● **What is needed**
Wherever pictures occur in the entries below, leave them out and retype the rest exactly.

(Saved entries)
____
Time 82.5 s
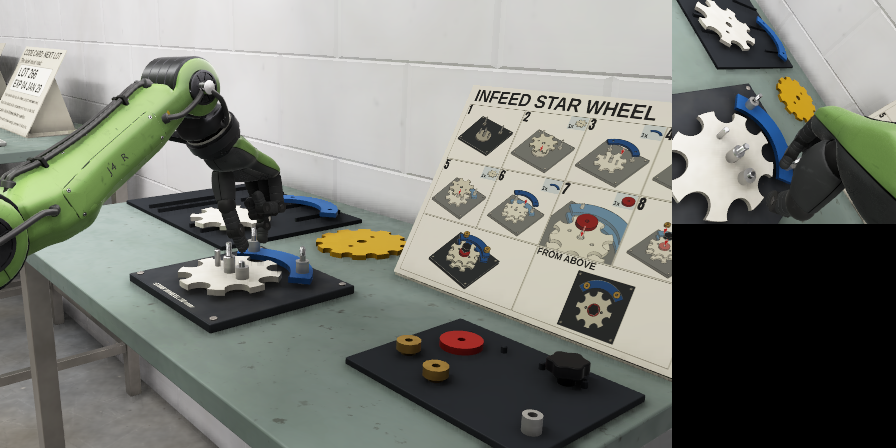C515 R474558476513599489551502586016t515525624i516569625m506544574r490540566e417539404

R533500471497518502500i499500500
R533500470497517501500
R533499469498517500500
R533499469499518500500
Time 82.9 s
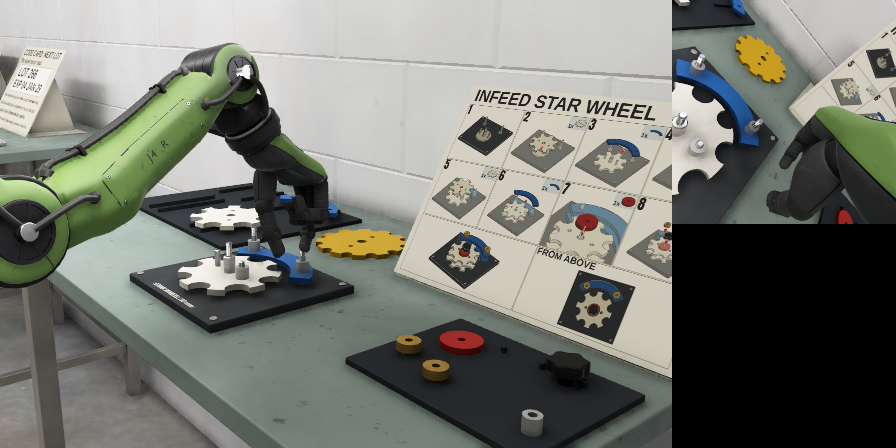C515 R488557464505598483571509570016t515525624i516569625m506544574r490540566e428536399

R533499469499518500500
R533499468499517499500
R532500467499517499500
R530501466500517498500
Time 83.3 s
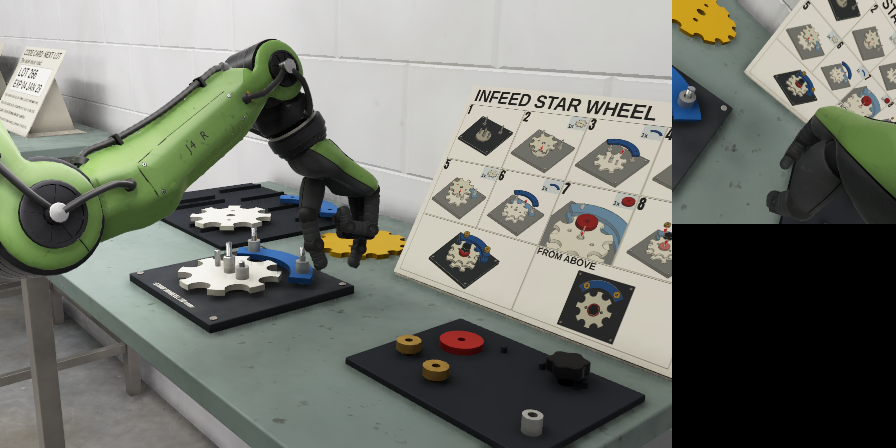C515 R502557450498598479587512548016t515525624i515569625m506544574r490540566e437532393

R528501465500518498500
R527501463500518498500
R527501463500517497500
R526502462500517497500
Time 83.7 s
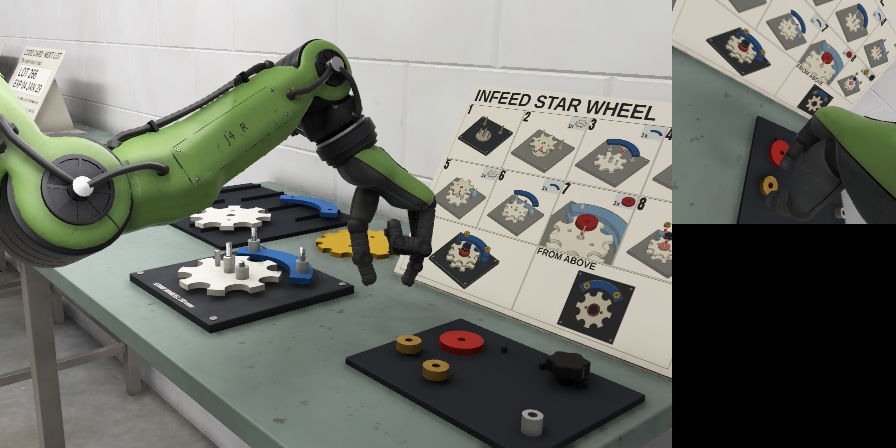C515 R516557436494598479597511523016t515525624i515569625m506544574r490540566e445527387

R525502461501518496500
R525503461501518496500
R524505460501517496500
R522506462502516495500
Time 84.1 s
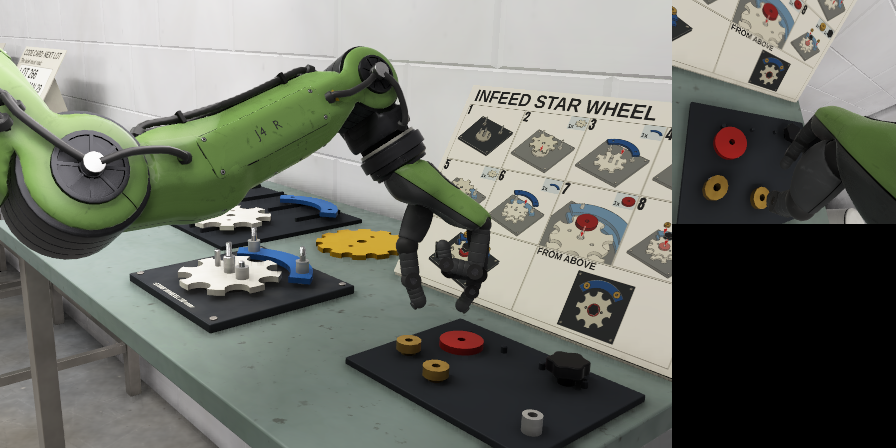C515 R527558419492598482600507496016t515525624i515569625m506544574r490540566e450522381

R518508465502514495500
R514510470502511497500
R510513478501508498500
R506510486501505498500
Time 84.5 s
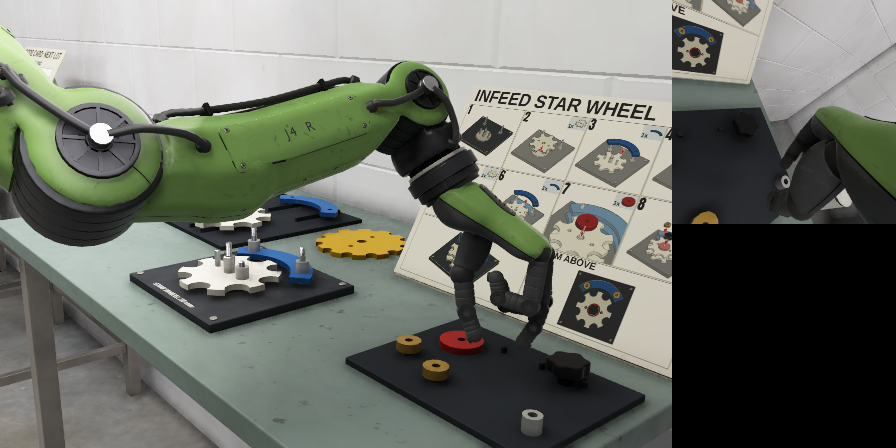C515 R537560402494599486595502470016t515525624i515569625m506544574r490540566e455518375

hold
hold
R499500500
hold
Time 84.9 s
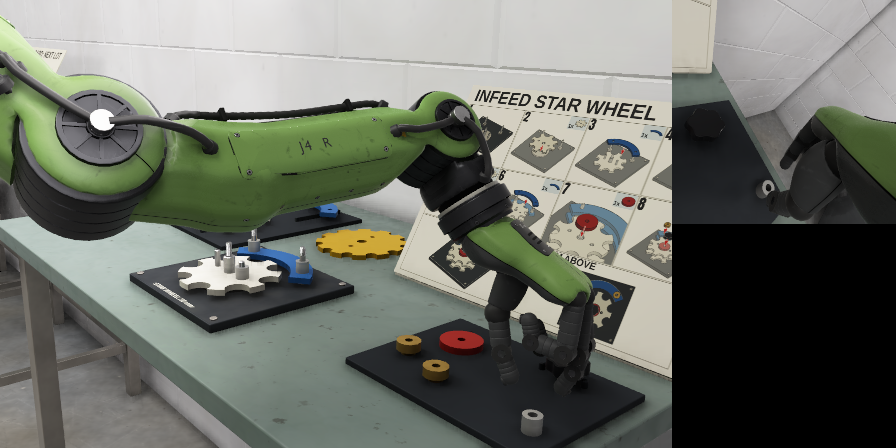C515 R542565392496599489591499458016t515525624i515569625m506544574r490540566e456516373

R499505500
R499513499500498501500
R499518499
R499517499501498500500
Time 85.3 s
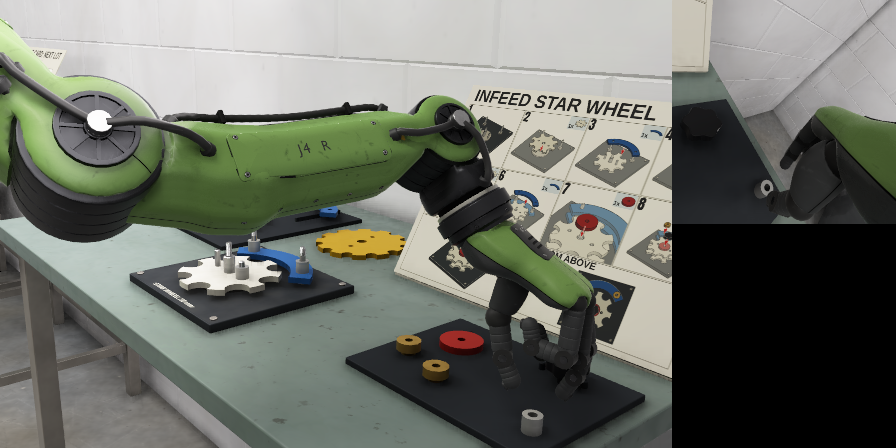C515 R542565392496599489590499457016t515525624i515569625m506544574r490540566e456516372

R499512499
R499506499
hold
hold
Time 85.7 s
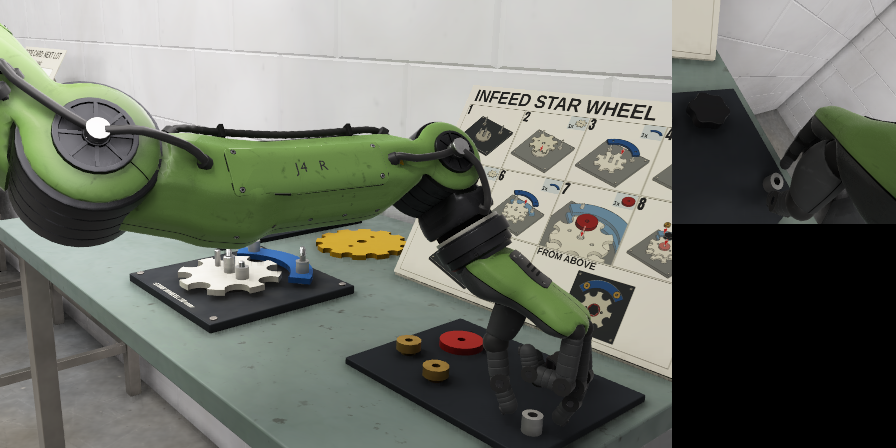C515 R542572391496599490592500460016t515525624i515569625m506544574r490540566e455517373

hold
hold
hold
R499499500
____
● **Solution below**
Time 82.5 s
C515 R474558476513599489551502586016t515525624i516569625m506544574r490540566e417539404

R533500471497518502500i499500500
R533500470497517501500
R533499469498517500500
R533499469499518500500
Time 82.9 s
C515 R488557464505598483571509570016t515525624i516569625m506544574r490540566e428536399

R533499469499518500500
R533499468499517499500
R532500467499517499500
R530501466500517498500
Time 83.3 s
C515 R502557450498598479587512548016t515525624i515569625m506544574r490540566e437532393

R528501465500518498500
R527501463500518498500
R527501463500517497500
R526502462500517497500
Time 83.7 s
C515 R516557436494598479597511523016t515525624i515569625m506544574r490540566e445527387

R525502461501518496500
R525503461501518496500
R524505460501517496500
R522506462502516495500
Time 84.1 s
C515 R527558419492598482600507496016t515525624i515569625m506544574r490540566e450522381

R518508465502514495500
R514510470502511497500
R510513478501508498500
R506510486501505498500
Time 84.5 s
C515 R537560402494599486595502470016t515525624i515569625m506544574r490540566e455518375

hold
hold
R499500500
hold
Time 84.9 s
C515 R542565392496599489591499458016t515525624i515569625m506544574r490540566e456516373

R499505500
R499513499500498501500
R499518499
R499517499501498500500
Time 85.3 s
C515 R542565392496599489590499457016t515525624i515569625m506544574r490540566e456516372

R499512499
R499506499
hold
hold
Time 85.7 s
C515 R542572391496599490592500460016t515525624i515569625m506544574r490540566e455517373

hold
hold
hold
R499499500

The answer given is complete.